The global economy is once again at a crossroads as trade tensions escalate between the United States and its major trading partners. The imposition of tariffs by the US on key economies, including the European Union (EU) and China, has sparked fears of a prolonged trade war, triggering retaliatory measures that further strain global trade relations. As uncertainty mounts, investors have increasingly turned to precious metals like gold and silver, as a safe-haven asset to hedge against potential economic downturns and market volatility. Unlike equities and fiat currencies, which can be vulnerable to geopolitical risks and inflationary pressures, gold and silver tend to retain their value, making them attractive in times of crisis. The spot gold price breached the psychological level of $3,000 per troy ounce, hitting an all-time record of $3,086 a troy ounce, on a resilient rally fueled by safe-haven interest. Similarly, the spot silver price rallied to monthly highs, hovering steadily around $34 a troy ounce.

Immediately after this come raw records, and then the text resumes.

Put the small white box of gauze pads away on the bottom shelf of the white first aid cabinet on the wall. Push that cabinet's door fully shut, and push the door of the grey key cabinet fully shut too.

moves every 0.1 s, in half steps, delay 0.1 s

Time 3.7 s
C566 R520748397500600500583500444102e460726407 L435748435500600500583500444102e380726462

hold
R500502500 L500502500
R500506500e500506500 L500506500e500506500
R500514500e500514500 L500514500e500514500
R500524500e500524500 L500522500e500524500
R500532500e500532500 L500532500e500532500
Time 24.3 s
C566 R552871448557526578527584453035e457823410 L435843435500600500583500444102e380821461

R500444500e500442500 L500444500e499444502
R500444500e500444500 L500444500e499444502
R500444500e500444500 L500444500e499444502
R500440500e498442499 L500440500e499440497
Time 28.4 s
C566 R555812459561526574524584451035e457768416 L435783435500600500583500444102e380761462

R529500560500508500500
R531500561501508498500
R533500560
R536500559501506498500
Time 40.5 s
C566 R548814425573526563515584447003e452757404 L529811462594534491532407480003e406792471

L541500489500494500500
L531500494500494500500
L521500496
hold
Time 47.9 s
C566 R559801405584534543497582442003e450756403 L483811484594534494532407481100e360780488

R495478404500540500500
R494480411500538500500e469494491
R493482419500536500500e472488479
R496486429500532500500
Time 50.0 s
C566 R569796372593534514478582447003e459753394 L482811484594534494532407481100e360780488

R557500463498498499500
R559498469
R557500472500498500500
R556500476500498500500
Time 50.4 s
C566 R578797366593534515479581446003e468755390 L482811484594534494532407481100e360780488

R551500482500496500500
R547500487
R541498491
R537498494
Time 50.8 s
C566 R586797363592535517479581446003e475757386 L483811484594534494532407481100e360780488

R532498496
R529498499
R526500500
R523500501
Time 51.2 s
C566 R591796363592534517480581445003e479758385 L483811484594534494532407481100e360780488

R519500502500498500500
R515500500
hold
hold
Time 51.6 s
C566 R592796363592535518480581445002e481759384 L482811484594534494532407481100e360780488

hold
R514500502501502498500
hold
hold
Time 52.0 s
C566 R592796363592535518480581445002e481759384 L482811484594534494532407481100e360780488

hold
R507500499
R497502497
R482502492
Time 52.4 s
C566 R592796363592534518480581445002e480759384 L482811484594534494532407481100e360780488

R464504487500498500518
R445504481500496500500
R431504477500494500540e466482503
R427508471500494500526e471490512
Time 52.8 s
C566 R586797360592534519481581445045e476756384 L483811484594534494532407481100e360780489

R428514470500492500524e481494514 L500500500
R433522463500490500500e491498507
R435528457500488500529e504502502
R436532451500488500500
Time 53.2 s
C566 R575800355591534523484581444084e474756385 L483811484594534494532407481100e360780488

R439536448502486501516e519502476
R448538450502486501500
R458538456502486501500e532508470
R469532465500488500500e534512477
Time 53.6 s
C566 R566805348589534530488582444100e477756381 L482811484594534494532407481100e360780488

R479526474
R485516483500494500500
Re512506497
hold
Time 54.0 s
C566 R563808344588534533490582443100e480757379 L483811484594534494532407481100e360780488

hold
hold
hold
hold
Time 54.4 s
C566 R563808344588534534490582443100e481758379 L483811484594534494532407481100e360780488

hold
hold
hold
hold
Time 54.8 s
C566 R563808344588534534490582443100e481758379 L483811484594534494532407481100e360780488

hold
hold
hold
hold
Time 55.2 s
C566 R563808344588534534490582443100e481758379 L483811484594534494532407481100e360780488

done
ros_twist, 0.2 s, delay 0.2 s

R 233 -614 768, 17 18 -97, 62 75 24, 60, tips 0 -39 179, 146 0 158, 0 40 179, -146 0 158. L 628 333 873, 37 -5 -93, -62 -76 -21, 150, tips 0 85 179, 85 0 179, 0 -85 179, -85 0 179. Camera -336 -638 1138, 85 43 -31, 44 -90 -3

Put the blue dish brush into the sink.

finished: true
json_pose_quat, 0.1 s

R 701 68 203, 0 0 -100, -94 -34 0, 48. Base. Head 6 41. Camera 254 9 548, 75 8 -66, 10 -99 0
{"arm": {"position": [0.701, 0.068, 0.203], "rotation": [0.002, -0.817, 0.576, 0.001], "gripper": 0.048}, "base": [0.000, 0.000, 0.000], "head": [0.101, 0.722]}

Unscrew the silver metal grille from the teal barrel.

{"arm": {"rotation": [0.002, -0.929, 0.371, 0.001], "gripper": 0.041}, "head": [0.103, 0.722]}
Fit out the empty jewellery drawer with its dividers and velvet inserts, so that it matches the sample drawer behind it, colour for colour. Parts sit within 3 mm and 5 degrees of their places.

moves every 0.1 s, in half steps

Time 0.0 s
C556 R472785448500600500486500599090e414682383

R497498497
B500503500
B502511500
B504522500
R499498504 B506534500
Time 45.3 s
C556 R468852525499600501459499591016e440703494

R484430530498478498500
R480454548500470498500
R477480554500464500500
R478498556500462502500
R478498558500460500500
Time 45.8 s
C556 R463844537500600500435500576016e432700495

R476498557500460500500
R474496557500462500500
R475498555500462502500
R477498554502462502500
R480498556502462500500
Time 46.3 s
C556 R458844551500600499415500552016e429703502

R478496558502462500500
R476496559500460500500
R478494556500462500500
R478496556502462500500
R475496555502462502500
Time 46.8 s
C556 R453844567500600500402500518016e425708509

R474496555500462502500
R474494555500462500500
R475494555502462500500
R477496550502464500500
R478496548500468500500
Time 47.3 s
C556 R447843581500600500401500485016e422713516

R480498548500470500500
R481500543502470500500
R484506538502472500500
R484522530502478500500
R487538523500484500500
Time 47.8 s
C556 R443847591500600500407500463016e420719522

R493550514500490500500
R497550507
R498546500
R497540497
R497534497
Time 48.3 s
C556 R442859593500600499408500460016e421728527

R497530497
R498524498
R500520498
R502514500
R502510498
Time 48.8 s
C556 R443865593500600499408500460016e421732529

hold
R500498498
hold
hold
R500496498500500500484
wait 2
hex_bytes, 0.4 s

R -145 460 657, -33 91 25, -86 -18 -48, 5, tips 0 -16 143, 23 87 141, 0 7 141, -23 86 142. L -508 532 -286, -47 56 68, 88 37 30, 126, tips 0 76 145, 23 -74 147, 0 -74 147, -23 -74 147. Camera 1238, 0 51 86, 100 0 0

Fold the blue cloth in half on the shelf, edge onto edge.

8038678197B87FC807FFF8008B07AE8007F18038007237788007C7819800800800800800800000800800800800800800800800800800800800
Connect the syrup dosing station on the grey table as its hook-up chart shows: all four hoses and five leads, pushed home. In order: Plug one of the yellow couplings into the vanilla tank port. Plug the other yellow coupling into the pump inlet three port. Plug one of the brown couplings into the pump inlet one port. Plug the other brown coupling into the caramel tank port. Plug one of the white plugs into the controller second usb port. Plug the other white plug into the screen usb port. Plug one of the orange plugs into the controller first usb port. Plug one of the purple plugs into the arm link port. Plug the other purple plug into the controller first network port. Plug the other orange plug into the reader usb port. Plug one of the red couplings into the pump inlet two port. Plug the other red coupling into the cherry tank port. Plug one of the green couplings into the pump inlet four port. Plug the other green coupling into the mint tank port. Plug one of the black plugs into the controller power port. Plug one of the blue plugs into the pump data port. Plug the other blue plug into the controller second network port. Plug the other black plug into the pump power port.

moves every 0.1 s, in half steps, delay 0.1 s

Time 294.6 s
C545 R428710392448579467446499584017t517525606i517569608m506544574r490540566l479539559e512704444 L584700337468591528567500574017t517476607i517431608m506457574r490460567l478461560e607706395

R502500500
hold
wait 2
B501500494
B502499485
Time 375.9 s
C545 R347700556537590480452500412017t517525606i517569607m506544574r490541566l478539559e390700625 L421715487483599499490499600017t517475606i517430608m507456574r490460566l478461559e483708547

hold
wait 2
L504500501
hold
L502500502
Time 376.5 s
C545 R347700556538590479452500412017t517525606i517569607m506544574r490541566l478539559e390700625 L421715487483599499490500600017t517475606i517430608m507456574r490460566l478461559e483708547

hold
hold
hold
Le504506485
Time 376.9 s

Donald Trump’s second presidential term has kicked off with a flurry of action, sending global market sentiments into a tailspin. As investors worldwide scrambled to adopt a risk-averse approach, global equities took a nosedive. The United Sates imposed tariffs on Canada and Mexico, which came into effect from 4 March 2025. The tariffs on Canada include a 25% tariff on non-energy goods and a 10% tariff on energy and potash exports, accounting for approximately $253 billion worth of trade. Meanwhile, the tariffs on Mexico include a 25% tariff on all goods, affecting approximately $236 billion worth of trade between the two nations. Collectively, the tariffs on America’s closest neighbors could lead to higher prices for US consumers and potentially disrupt supply chains.

Similarly, the US imposed 10% punitive tariffs on China on 4th February, which were later increased to 20% on 4th March. These tariffs target approximately $430 billion worth of Chinese goods. In response, China implemented April 2025 I Geojit Insights I 15 additional tariffs ranging from 10% to 15% on specific US imports, effective 10th March. Furthermore, China introduced a series of export restrictions targeting designated US entities. The trade dispute between the world’s largest economies is expected to have an adverse impact on their industries, dampening demand and disrupting supply chains.
The 25% tariffs on steel and aluminum came to effect from 12th March with no exemptions, and the 25% tariffs on automotive imports were implemented to support domestic automotive manufacturers, and reciprocal tariffs are expected to be imposed on 2nd April.
Apart from the tariffs on steel and aluminium, the US has proposed imposing 25% tariffs on European Union goods, which would impact approximately $598 billion worth of trade, and is likely to escalate tensions between the US and the EU, potentially leading to retaliatory measures.
With China and the EU implementing their own retaliatory tariffs, the risk of a full-scale trade war looms large. Such conflicts often lead to slower economic growth, higher inflation, and disruptions in global supply chains, prompting investors to seek assets that can withstand economic instability.
Historically, precious metals have been a preferred hedge during periods of uncertainty. The growing fears of a global economic slowdown, exacerbated by trade frictions, have reinforced investor demand for gold and silver, pushing prices higher. The absence of any clear resolution to these trade disputes has only strengthened the appeal of bullion as a store of value.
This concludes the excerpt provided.